她整个人被夹在了手扶杆和身后乘客之间,旗袍的下摆被挤得微微皱起,她想伸手去抚平,但手臂根本抬不起来,只能更用力地抓住扶杆。
暖黄的灯光在密集的人头上方摇晃,车厢里弥漫着一种说不清的气味,但阿云总觉得有点熟悉。
然后她感觉到了。
一开始只是若有若无的触碰。
身后那个男人贴她贴得太近了,近得超过了拥挤本身所需要的距离。
阿云的身体本能地绷紧了。
她试图往前挪,但前面是手扶杆,手扶杆前面是一个背对着她的矮胖女人,再前面是密密麻麻的人墙,没有一厘米的余地可以让给她。
她深吸一口气,告诉自己这也许只是拥挤的常态。
但这个念头只持续了三秒。
身后的压力变重了。
那不是随着车辆晃动而自然发生的推挤,而是一种有意识的、缓慢增加的施力。
她甚至能感受到对方的身体轮廓正在一寸一寸地压上来,像是故意在测试她能忍耐到什么程度。

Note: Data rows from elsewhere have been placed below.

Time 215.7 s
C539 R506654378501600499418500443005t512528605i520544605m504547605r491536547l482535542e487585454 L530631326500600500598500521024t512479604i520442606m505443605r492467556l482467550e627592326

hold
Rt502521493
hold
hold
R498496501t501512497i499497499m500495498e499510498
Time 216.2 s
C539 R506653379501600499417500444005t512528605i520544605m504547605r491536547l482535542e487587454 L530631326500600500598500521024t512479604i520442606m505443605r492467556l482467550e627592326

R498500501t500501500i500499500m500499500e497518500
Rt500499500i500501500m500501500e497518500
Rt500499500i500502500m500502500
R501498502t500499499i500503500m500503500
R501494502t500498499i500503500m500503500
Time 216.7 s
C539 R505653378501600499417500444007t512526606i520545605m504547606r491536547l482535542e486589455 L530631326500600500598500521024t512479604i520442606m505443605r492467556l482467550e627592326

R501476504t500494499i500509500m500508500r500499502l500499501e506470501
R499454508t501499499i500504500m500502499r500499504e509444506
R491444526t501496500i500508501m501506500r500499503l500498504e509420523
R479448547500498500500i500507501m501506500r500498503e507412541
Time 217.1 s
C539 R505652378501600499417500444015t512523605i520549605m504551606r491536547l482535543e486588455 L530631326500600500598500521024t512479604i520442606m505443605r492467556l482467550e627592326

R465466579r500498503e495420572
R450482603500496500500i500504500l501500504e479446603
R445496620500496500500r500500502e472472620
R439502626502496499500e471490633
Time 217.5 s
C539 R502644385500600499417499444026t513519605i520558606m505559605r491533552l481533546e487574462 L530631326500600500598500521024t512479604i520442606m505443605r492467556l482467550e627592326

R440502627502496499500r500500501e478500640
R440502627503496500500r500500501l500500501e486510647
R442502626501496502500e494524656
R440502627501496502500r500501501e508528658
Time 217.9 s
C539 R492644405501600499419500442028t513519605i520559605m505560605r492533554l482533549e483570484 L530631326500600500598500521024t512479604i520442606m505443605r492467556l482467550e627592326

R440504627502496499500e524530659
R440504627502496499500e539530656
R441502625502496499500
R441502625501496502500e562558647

她的后背和腰线完全贴合在了对方的身上,黑色旗袍的绸缎面料太薄了,薄到她能隔着布料感受到对方衣料的粗糙质感,甚至,甚至感受到对方呼吸时胸腔的起伏。
一股温热的带着香味的气息落在她的后颈上。
阿云的手指猛地攥紧了头顶的扶手,指节因为用力过度而泛白。
她不敢回头。
她说不清自己为什么不敢,她只觉得一旦回头,可能会看到一张她这辈子都忘不掉的脸。
那些坐在座位上五官模糊的乘客已经够诡异了,她不敢想象站在自己身后的这个,脸会是什么样子。
车辆转弯,车厢里的人墙整体向一侧倾斜。
所有人都随着惯性摇晃了一下,身后那个男人借势往前挤了半步,阿云的手肘撞到了手扶杆上,疼得她吸了一口凉气。
她想喊,但张了张嘴,发现自己的声带像是被人掐住了一样发不出任何声音。
身后的那只手落在了她的腰侧。
隔着一层的丝绸,她能感觉到那五根手指的温度。
他在摩挲她的腰侧。
带着色情意味的触摸,后颈传来湿润的触感。
阿云肌肉紧绷,但她被这像沙丁鱼罐头的人群挤得根本动不了,只能任由身后的男人为所欲为。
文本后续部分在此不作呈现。